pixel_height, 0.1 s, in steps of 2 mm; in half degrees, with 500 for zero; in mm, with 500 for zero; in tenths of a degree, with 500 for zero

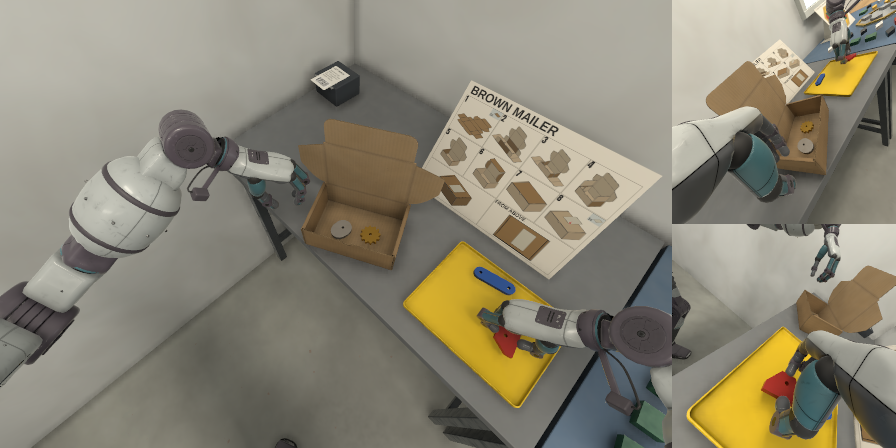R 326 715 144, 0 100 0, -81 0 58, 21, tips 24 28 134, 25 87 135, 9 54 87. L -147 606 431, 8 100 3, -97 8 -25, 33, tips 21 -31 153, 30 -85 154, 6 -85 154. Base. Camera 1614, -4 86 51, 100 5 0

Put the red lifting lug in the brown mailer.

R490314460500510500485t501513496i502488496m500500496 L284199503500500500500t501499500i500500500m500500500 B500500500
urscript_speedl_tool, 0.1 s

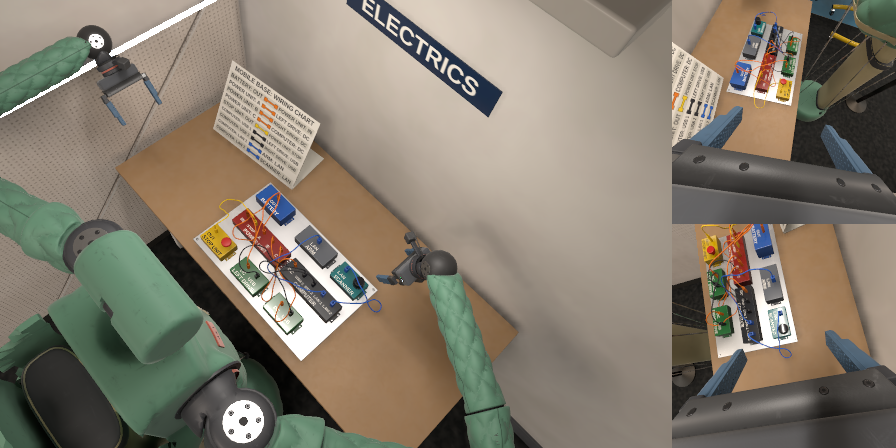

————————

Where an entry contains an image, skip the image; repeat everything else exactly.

pixel_height, 0.1 s, in steps of 2 mm; in half degrees, with 500 for zero; in mm, with 500 for zero; in tenths of a degree, with 500 for zero

R 326 715 144, 0 100 0, -81 0 58, 21, tips 24 28 134, 25 87 135, 9 54 87. L -147 606 431, 8 100 3, -97 8 -25, 33, tips 21 -31 153, 30 -85 154, 6 -85 154. Base. Camera 1614, -4 86 51, 100 5 0

Put the red lifting lug in the brown mailer.

R490314460500510500485t501513496i502488496m500500496 L284199503500500500500t501499500i500500500m500500500 B500500500
urscript_speedl_tool, 0.1 s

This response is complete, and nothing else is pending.